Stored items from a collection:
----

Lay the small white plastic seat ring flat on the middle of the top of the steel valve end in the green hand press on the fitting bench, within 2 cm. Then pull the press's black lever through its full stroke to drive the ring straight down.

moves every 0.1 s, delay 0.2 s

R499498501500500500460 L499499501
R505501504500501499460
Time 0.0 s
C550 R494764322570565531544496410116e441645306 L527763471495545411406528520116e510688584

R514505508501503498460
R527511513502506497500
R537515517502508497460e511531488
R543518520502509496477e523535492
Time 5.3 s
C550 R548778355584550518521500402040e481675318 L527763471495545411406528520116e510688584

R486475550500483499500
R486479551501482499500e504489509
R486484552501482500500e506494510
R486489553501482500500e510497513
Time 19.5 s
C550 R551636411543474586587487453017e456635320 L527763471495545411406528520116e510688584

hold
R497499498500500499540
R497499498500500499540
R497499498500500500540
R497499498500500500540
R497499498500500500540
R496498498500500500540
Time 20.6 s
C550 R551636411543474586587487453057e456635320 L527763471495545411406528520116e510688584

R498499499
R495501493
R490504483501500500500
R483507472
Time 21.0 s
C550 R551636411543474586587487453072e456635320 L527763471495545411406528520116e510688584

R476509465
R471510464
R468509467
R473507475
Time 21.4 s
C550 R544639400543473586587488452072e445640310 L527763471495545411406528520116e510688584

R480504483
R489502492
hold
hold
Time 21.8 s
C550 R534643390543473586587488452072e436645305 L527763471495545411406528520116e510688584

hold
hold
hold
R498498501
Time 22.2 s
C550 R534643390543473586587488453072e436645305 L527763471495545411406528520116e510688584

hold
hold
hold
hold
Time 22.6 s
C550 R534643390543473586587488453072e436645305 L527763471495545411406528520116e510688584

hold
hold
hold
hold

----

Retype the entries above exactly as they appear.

Lay the small white plastic seat ring flat on the middle of the top of the steel valve end in the green hand press on the fitting bench, within 2 cm. Then pull the press's black lever through its full stroke to drive the ring straight down.

moves every 0.1 s, delay 0.2 s

R499498501500500500460 L499499501
R505501504500501499460
Time 0.0 s
C550 R494764322570565531544496410116e441645306 L527763471495545411406528520116e510688584

R514505508501503498460
R527511513502506497500
R537515517502508497460e511531488
R543518520502509496477e523535492
Time 5.3 s
C550 R548778355584550518521500402040e481675318 L527763471495545411406528520116e510688584

R486475550500483499500
R486479551501482499500e504489509
R486484552501482500500e506494510
R486489553501482500500e510497513
Time 19.5 s
C550 R551636411543474586587487453017e456635320 L527763471495545411406528520116e510688584

hold
R497499498500500499540
R497499498500500499540
R497499498500500500540
R497499498500500500540
R497499498500500500540
R496498498500500500540
Time 20.6 s
C550 R551636411543474586587487453057e456635320 L527763471495545411406528520116e510688584

R498499499
R495501493
R490504483501500500500
R483507472
Time 21.0 s
C550 R551636411543474586587487453072e456635320 L527763471495545411406528520116e510688584

R476509465
R471510464
R468509467
R473507475
Time 21.4 s
C550 R544639400543473586587488452072e445640310 L527763471495545411406528520116e510688584

R480504483
R489502492
hold
hold
Time 21.8 s
C550 R534643390543473586587488452072e436645305 L527763471495545411406528520116e510688584

hold
hold
hold
R498498501
Time 22.2 s
C550 R534643390543473586587488453072e436645305 L527763471495545411406528520116e510688584

hold
hold
hold
hold
Time 22.6 s
C550 R534643390543473586587488453072e436645305 L527763471495545411406528520116e510688584

hold
hold
hold
hold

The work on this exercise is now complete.